Pour Vineet Nayar, ex-PDG de HCL Technologies et auteur de Les employés d’abord, les clients ensuite, c’est la présence d’un sens partagé et d’un objectif commun évident qui va être le moteur et le ciment de la collaboration. Dans un récent article paru dans la Harvard Business Review, il rappelle trois exemples historiques de collaboration réussie :

  • Le 14 avril 1970, lorsque l’équipage d’Apollo 13 en déroute passa son fameux message « Houston, nous avons un problème », les équipes de la NASA ont mis toutes leurs forces et leur énergie en commun pour trouver le moyen de faire revenir les trois astronautes sur Terre. Deux jours durant, sauver ces vies fut une priorité commune à tous.
  • Le 11 septembre 2001, l’autorité aéronautique américaine (FAA) rapatria en urgence plus de 5000 avions de ligne. Dans de nombreux cas, il fallut faire atterrir de gros avions dans de petits aéroports peu équipés. Jamais une opération de ce type n’avait été menée à pareille échelle, il n’existait aucune référence ni feuille de route adaptée aux circonstances. Les employés de la FAA durent voir plus loin que les procédures habituelles. Ce fut un succès.
  • En 2002, un réseau de 11 laboratoires répartis dans 9 pays différents se constitua pour lutter contre l’épidémie de SRAS. En moins d’un mois, cette équipe parvint à identifier le virus et son identité génétique.

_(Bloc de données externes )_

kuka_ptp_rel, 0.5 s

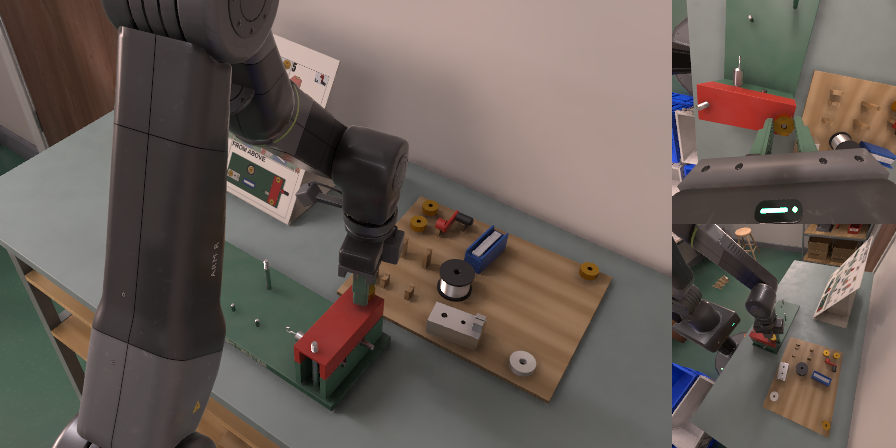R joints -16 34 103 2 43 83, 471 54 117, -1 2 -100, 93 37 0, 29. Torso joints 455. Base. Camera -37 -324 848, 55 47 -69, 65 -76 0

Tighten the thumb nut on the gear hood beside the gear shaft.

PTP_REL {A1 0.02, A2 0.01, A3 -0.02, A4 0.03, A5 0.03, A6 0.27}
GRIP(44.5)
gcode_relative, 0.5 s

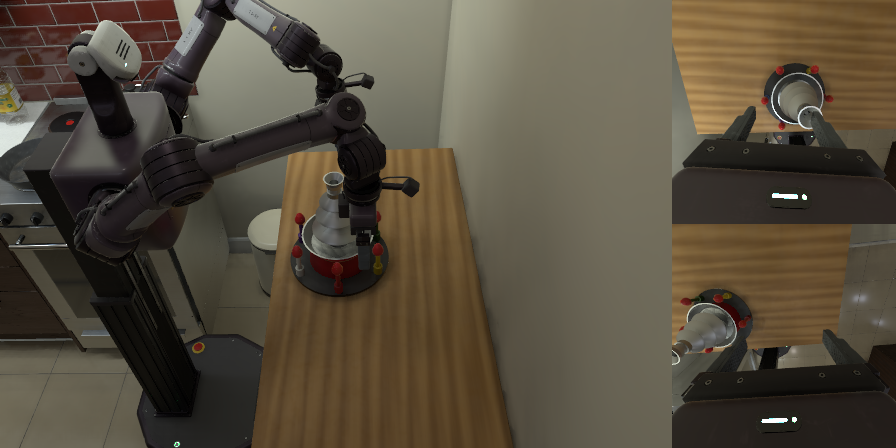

Quel est le point commun entre ces exemples ? Dans les trois cas, l’urgence vitale entraîna une définition rapide du problème, et constitua un objectif commun évident.

Vineet Nayar souligne également le rôle joué par une culture de la confiance, un point sur lequel il insiste beaucoup dans son livre. Se référant à The Trusted Advisor de David Maister, il explique que cette confiance repose sur 4 composantes :

–        la crédibilité (qui vient de l’expertise professionnelle)

–        la fiabilité (qui se révèle à travers des actions réalisées dans le temps)

–        l’intimité (qui relève de l’émotionnel et l’instinctif)

–        les motivations personnelles (qui viennent réduire le quotient de confiance)

Dans les trois exemples cités, la confiance s’est manifestée dans la communication entre les acteurs. Si un « esprit de corps » a pu se cristalliser, c’est parce que le but à atteindre (sauver des vies) était clairement défini, et qu’aucun ne pouvait douter que sa contribution participe de l’intérêt général.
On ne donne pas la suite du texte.